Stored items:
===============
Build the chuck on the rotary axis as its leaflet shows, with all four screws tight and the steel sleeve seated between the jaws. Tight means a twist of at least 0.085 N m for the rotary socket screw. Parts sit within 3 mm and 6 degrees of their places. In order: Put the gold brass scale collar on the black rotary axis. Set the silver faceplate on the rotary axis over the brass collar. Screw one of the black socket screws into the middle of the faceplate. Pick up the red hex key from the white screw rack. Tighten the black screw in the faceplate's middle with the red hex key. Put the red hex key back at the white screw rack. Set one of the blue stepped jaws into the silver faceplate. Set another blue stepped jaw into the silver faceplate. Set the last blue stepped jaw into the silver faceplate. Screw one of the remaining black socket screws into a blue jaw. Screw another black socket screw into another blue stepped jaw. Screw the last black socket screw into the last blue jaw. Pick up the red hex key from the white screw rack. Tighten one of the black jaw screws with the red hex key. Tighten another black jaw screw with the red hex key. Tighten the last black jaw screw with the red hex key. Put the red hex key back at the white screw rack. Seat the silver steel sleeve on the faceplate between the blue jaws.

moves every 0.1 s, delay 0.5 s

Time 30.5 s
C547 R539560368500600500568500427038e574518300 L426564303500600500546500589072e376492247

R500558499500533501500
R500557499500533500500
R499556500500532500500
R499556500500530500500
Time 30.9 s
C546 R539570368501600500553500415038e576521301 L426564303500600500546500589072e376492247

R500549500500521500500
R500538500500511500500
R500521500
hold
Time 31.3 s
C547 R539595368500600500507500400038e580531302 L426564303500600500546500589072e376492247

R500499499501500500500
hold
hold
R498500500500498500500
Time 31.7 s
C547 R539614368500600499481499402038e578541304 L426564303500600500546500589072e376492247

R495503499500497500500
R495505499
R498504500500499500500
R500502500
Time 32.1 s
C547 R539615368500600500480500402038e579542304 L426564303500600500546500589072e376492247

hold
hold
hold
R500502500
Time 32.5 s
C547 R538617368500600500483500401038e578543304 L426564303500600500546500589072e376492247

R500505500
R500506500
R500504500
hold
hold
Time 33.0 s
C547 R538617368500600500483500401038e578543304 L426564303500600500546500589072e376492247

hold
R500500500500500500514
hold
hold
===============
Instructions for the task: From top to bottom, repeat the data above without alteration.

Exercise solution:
Build the chuck on the rotary axis as its leaflet shows, with all four screws tight and the steel sleeve seated between the jaws. Tight means a twist of at least 0.085 N m for the rotary socket screw. Parts sit within 3 mm and 6 degrees of their places. In order: Put the gold brass scale collar on the black rotary axis. Set the silver faceplate on the rotary axis over the brass collar. Screw one of the black socket screws into the middle of the faceplate. Pick up the red hex key from the white screw rack. Tighten the black screw in the faceplate's middle with the red hex key. Put the red hex key back at the white screw rack. Set one of the blue stepped jaws into the silver faceplate. Set another blue stepped jaw into the silver faceplate. Set the last blue stepped jaw into the silver faceplate. Screw one of the remaining black socket screws into a blue jaw. Screw another black socket screw into another blue stepped jaw. Screw the last black socket screw into the last blue jaw. Pick up the red hex key from the white screw rack. Tighten one of the black jaw screws with the red hex key. Tighten another black jaw screw with the red hex key. Tighten the last black jaw screw with the red hex key. Put the red hex key back at the white screw rack. Seat the silver steel sleeve on the faceplate between the blue jaws.

moves every 0.1 s, delay 0.5 s

Time 30.5 s
C547 R539560368500600500568500427038e574518300 L426564303500600500546500589072e376492247

R500558499500533501500
R500557499500533500500
R499556500500532500500
R499556500500530500500
Time 30.9 s
C546 R539570368501600500553500415038e576521301 L426564303500600500546500589072e376492247

R500549500500521500500
R500538500500511500500
R500521500
hold
Time 31.3 s
C547 R539595368500600500507500400038e580531302 L426564303500600500546500589072e376492247

R500499499501500500500
hold
hold
R498500500500498500500
Time 31.7 s
C547 R539614368500600499481499402038e578541304 L426564303500600500546500589072e376492247

R495503499500497500500
R495505499
R498504500500499500500
R500502500
Time 32.1 s
C547 R539615368500600500480500402038e579542304 L426564303500600500546500589072e376492247

hold
hold
hold
R500502500
Time 32.5 s
C547 R538617368500600500483500401038e578543304 L426564303500600500546500589072e376492247

R500505500
R500506500
R500504500
hold
hold
Time 33.0 s
C547 R538617368500600500483500401038e578543304 L426564303500600500546500589072e376492247

hold
R500500500500500500514
hold
hold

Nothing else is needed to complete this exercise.